特に、この答申の中で、男女共同参画を推進する社会システムの構築ということが一番重要なポイントだということで最初に指摘をされているんですね。これは大変重要なことで、そのためには、一つには、あらゆる社会システムへの男女共同参画の視点の反映が必要だ、それから二つには、積極的改善措置、いわゆるポジティブアクションと言われるものですけれども、これの具体化が必要だということが指摘をされております。
そこでちょっと、せっかくの機会ですので具体的にお尋ねをしたいというふうに思いますけれども、このあらゆる社会システムへの男女共同参画の視点ということで重要なことに、いわゆる一見見ると別に男女差別をしているわけではない、しかしながら社会制度あるいは慣行の中で結果的に男性、女性に中立的でない制度あるいはシステム、こういうものがあるわけです。
今回のこの答申の中でも指摘をされておりますけれども、例えば今社会保障や税、そういう面でも世帯を単位としたシステムが非常に残っております。これは、結果的には男性、女性に中立的に働かず、女性に対して不利に働くというような作用を持っているわけです。こういうものもやはり具体的に見直していく必要があるのだということを明確に示しているわけです。

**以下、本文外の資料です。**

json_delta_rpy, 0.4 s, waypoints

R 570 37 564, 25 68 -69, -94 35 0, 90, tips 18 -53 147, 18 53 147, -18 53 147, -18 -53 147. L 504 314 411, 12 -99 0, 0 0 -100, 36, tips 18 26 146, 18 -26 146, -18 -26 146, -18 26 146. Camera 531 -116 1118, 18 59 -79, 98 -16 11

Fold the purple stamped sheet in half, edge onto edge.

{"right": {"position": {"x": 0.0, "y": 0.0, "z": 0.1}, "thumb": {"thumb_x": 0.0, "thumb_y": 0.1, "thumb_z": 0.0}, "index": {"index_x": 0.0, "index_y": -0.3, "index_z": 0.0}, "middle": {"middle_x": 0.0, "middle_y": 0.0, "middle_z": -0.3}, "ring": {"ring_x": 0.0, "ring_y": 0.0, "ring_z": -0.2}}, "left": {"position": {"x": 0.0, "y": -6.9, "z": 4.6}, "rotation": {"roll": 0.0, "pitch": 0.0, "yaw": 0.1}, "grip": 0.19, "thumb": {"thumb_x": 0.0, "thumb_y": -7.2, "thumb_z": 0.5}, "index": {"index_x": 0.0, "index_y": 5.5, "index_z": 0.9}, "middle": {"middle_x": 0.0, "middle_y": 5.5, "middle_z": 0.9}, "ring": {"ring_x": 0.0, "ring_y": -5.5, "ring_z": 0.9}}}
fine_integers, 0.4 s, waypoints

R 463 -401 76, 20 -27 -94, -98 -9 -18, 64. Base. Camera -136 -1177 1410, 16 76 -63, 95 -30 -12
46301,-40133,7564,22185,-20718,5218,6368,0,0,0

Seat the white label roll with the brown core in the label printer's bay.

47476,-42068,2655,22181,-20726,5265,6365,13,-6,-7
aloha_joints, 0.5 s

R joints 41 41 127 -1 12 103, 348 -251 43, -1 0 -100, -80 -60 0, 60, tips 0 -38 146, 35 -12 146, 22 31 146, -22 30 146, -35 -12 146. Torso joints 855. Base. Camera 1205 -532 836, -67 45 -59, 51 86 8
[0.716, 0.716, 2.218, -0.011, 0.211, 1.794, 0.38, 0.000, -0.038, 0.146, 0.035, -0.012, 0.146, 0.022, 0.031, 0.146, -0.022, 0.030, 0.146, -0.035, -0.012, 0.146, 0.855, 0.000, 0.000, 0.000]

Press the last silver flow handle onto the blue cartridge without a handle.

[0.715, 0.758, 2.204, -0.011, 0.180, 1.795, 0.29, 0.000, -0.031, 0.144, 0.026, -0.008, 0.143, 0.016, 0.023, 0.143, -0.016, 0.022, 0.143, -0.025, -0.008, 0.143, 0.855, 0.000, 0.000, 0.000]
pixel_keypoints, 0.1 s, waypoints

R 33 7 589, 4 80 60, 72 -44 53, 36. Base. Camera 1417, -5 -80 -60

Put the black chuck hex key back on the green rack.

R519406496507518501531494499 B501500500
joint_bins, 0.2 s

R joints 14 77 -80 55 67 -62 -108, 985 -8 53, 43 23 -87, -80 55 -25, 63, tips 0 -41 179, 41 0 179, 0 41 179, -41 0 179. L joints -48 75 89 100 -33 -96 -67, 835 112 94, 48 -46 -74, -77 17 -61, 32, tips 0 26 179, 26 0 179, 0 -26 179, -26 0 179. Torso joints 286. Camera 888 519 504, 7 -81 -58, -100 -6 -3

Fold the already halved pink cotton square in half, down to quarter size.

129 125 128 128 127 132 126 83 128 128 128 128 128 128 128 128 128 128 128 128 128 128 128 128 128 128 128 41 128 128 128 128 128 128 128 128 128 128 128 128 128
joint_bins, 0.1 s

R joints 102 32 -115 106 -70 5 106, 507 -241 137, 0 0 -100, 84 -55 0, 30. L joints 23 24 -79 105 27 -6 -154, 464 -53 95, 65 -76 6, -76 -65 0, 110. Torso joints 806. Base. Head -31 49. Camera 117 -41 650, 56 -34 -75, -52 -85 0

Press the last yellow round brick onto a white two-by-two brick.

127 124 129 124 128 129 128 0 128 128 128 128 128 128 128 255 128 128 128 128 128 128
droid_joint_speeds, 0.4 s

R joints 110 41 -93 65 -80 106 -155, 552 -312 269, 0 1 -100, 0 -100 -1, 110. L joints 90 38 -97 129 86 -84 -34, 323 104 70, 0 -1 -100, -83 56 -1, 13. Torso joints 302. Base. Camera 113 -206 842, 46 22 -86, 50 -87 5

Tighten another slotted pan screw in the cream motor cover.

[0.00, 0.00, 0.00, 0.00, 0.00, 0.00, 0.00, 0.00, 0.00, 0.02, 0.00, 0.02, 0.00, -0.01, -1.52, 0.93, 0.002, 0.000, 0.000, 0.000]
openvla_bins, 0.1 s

その中で、例えば今言ったように世帯単位を個人単位にする、それから民法の夫婦同氏制を、選択的に夫婦が別氏を名乗ることができるようなそういう制度も取り入れよと、こういう指摘がされております。これらは、長年にわたりまして議論をされてきた問題でもございますし、それから私ども、先般この臨時国会に民法の改正案も議員立法として提案をさせていただきました。ぜひ、ここまでもう議論は煮詰まり、そしてまた具体化せよと、こういう答申も出ているわけです。

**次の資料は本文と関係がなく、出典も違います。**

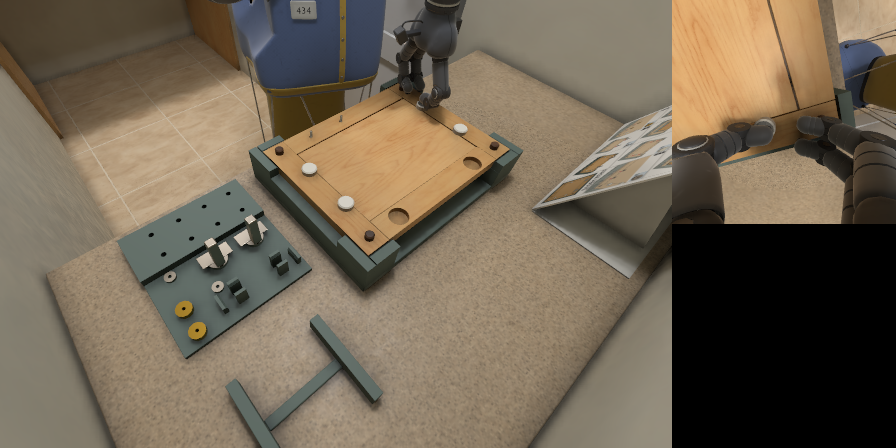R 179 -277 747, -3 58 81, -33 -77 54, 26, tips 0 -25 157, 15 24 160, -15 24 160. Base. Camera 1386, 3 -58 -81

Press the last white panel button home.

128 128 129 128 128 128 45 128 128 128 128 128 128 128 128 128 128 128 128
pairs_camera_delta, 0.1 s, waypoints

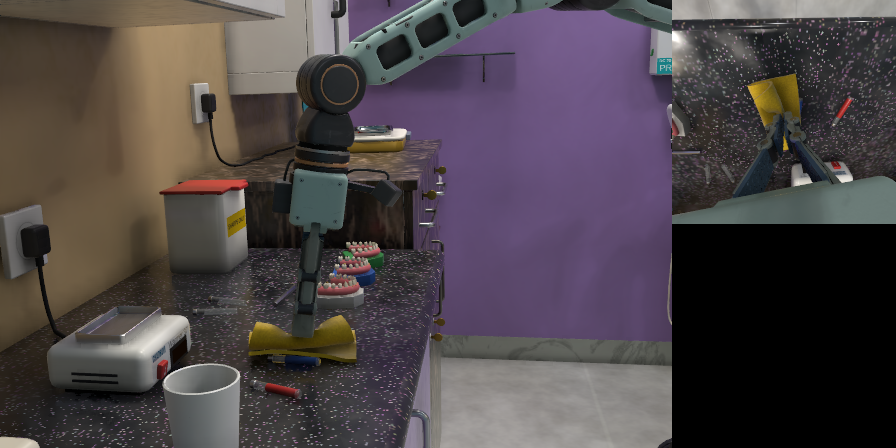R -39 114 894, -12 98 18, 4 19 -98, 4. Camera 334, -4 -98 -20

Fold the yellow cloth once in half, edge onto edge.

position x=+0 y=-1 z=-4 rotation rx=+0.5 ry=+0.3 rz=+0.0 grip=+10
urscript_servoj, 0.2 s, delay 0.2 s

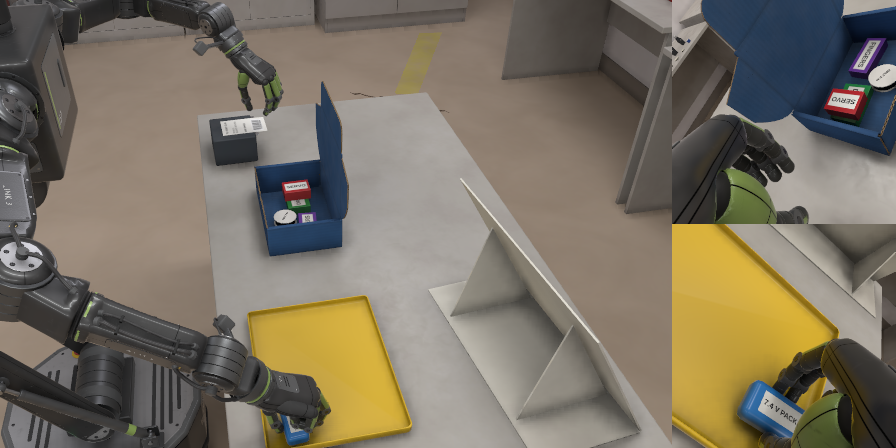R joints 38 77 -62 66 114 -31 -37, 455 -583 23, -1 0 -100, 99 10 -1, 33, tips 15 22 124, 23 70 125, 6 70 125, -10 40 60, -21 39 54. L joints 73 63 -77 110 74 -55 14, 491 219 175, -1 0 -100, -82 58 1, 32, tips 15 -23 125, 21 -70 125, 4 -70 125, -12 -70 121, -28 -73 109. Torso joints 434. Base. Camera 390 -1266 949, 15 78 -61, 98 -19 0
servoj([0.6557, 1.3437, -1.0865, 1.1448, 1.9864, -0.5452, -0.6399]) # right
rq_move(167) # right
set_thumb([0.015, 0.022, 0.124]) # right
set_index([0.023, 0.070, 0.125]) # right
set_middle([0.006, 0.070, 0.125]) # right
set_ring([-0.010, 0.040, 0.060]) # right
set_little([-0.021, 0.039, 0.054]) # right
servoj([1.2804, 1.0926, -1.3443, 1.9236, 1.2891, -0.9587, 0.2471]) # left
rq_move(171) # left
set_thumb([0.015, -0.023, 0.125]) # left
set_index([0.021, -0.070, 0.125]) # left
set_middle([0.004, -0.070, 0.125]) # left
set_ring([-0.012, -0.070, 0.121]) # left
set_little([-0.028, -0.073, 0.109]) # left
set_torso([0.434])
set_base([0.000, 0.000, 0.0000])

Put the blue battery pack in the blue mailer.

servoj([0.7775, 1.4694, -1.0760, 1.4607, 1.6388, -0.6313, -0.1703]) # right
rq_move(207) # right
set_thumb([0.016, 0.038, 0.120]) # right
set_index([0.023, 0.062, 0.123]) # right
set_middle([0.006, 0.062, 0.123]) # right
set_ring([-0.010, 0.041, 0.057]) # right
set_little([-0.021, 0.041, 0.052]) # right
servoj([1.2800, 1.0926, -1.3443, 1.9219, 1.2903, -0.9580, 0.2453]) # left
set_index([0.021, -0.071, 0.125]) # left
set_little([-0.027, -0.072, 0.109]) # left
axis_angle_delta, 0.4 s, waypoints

今度、基本計画を策定されるに当たりまして、こういう社会制度、慣行などの見直しを、具体的にいつまで、どういう手順でやっていくんだというようなことを明確にやはり示すべきではないかというふうに思いますが、その点について、官房長官、担当大臣でいらっしゃいますので、お考え方、そしてこの基本計画の策定についてどういうことを今考えておられるのか、お聞きしたいと思います。